In 1846 Lockey was engaged for the Birmingham Festival: in the first performance, on 26 August, of Mendelssohn's oratorio Elijah he sang "Then shall the righteous". Mendelssohn, on hearing him rehearse the song, asked him also to sing "If with all your hearts", which had been assigned to another singer. "A young English tenor," the composer wrote in a letter, "sang the last air so very beautifully that I was obliged to collect myself to prevent my being overcome, and to enable me to beat time steadily."
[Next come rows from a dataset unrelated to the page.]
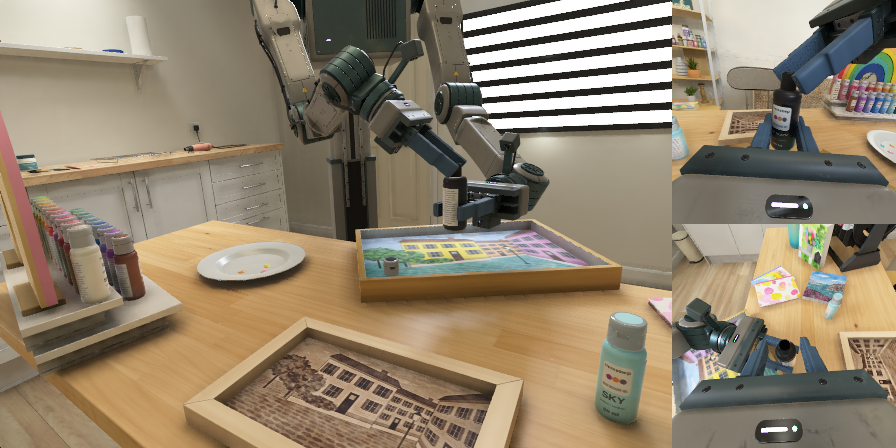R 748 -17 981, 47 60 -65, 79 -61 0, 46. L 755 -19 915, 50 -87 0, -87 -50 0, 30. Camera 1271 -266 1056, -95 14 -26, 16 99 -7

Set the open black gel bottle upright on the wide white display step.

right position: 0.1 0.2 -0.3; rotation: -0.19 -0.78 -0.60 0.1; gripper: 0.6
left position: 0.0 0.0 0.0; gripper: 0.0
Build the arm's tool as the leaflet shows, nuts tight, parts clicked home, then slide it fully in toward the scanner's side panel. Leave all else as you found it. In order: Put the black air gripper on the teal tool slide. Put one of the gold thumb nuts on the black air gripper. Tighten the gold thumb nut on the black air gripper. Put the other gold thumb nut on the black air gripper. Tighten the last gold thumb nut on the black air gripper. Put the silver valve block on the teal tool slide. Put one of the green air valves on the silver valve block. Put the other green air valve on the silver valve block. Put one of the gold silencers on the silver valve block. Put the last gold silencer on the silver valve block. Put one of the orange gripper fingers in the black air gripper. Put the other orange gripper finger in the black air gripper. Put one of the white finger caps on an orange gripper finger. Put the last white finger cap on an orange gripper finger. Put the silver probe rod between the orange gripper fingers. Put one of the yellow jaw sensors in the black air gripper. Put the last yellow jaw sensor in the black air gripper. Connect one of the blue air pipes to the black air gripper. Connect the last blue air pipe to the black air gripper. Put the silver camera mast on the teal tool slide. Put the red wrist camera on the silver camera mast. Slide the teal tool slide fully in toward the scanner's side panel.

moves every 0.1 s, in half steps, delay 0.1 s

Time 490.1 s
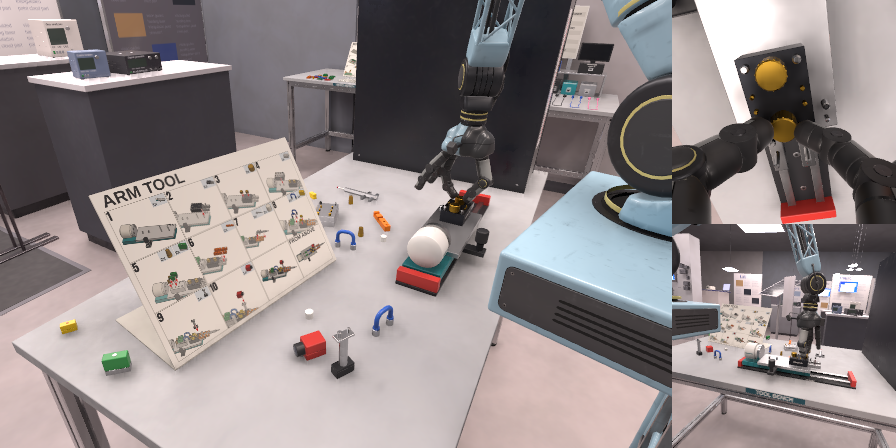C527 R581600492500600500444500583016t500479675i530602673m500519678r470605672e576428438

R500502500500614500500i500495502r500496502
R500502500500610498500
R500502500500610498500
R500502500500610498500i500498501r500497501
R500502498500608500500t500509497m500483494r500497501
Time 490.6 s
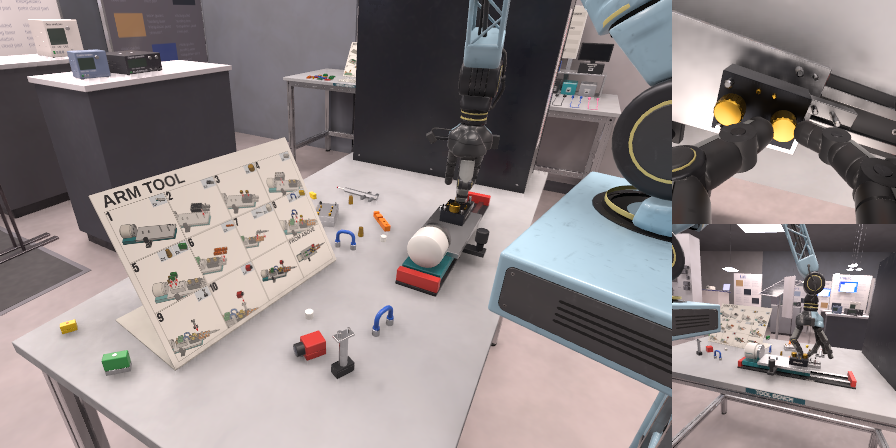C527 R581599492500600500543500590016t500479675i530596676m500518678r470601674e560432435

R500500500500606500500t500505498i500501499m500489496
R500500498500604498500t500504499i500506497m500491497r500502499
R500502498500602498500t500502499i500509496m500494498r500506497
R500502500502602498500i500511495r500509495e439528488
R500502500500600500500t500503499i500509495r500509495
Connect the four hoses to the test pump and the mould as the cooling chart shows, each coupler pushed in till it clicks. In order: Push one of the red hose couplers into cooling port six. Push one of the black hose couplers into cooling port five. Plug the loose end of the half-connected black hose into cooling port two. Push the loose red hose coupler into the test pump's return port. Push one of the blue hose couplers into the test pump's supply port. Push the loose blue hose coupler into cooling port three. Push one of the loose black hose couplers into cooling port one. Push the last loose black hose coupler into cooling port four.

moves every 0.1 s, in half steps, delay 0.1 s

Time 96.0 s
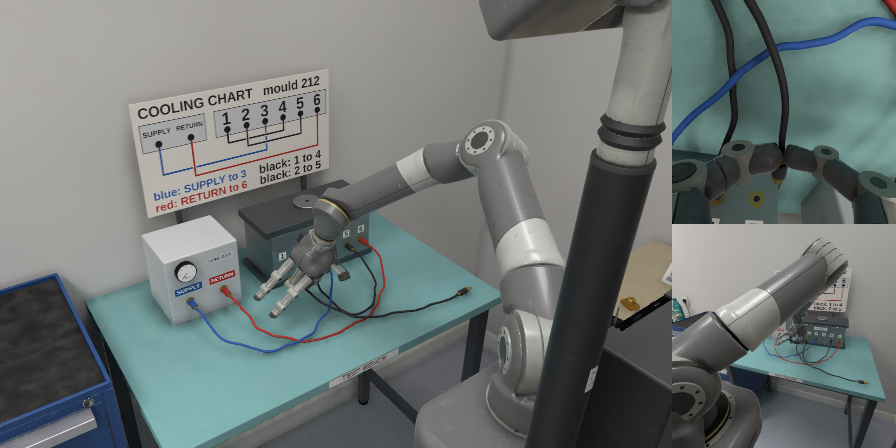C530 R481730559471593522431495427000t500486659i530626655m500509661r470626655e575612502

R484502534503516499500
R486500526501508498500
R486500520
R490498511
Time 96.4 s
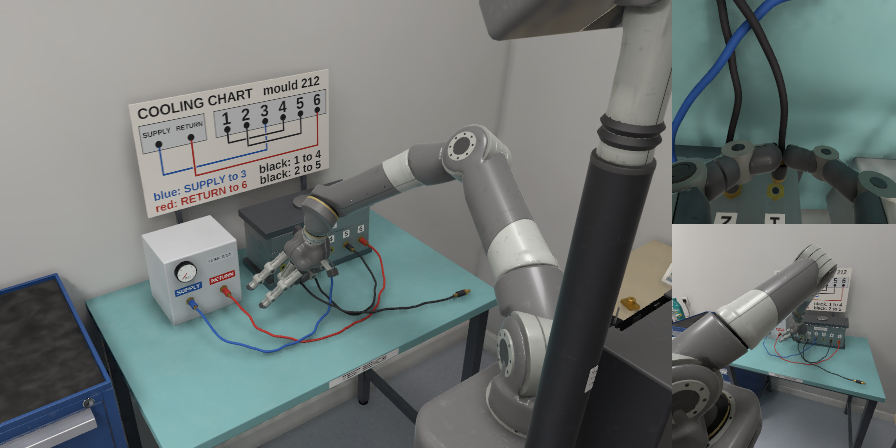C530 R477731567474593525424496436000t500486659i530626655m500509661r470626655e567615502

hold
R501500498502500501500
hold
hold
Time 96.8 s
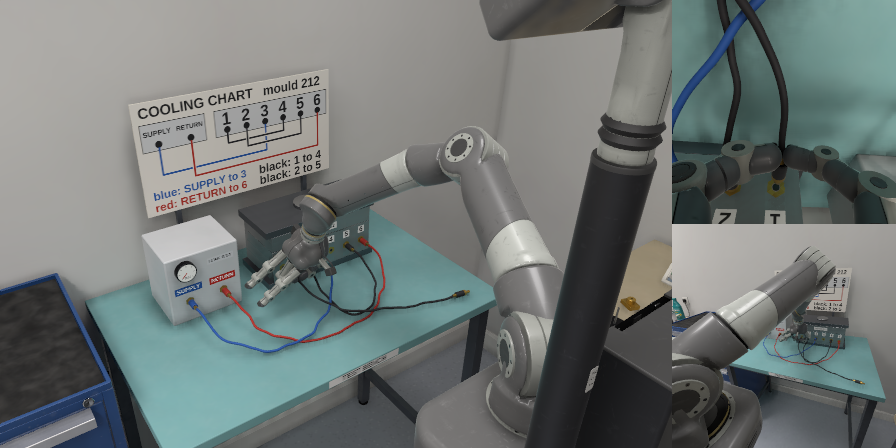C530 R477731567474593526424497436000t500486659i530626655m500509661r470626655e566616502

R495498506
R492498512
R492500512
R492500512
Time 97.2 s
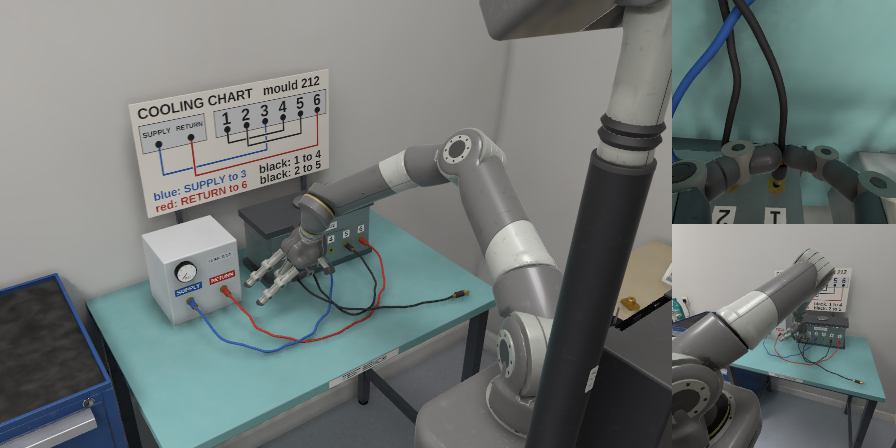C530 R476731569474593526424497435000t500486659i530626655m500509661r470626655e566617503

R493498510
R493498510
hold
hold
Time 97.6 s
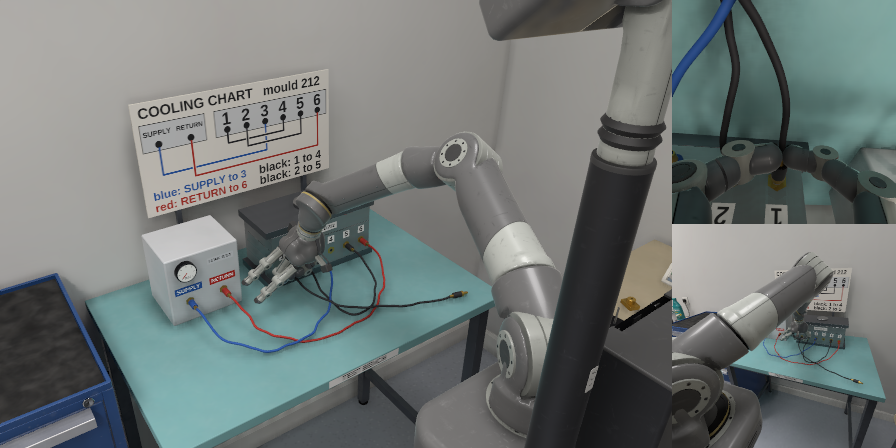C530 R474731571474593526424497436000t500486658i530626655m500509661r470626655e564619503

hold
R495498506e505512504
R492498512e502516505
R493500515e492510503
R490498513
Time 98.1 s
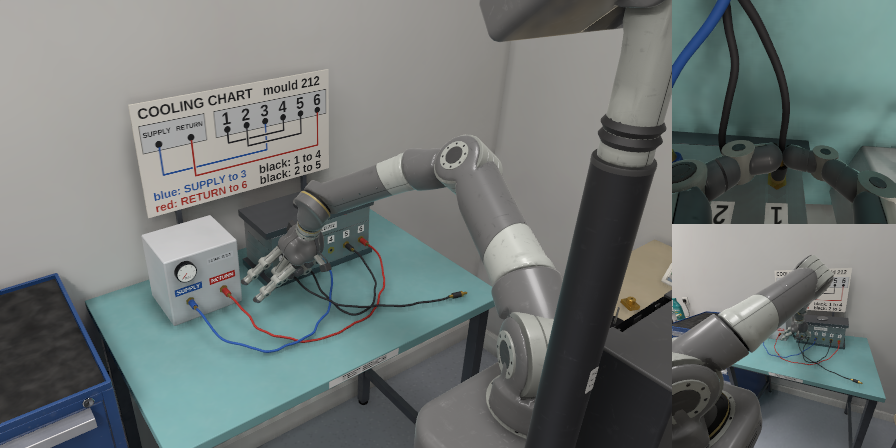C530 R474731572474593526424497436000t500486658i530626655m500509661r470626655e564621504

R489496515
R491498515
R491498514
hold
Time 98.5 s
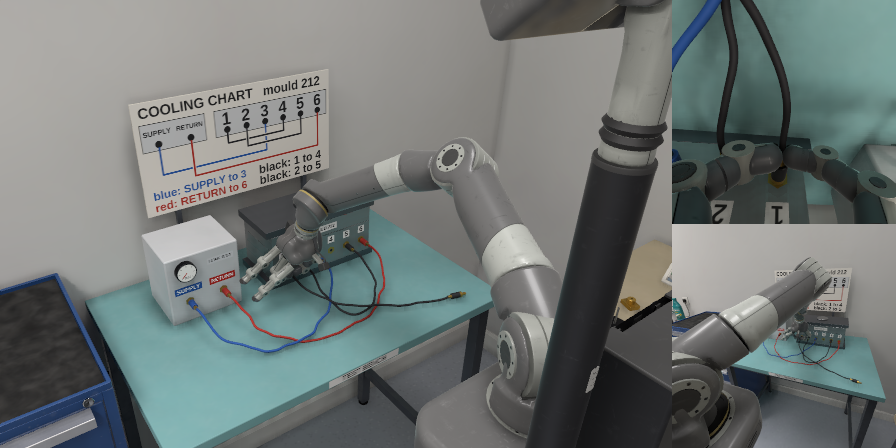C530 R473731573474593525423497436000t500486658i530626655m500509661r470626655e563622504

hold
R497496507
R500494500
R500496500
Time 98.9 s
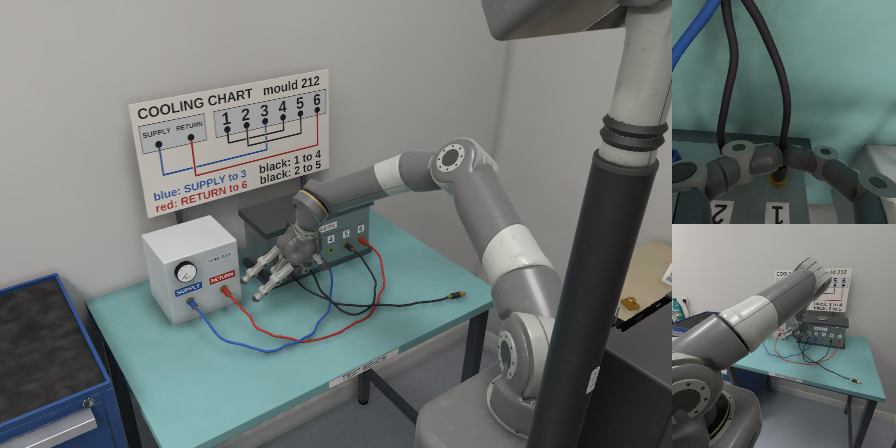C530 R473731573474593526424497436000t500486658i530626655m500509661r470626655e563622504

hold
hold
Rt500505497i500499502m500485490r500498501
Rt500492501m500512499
On 24 May 1853 he married Martha Williams, a contralto singer (died 1897). They had four children, John, Charles, Richard and Martha. Apparently only one son, John, outlived Charles and Martha.

Lockey retired from public life about 1862, on account of a throat disorder, and entered into business at Gravesend and Dover. He nominally held his position at St Paul's until his death, but for forty-three years Fred Walker, Joseph Barnby, and Edward Lloyd were his deputies. He died on 3 December 1901 in Hastings.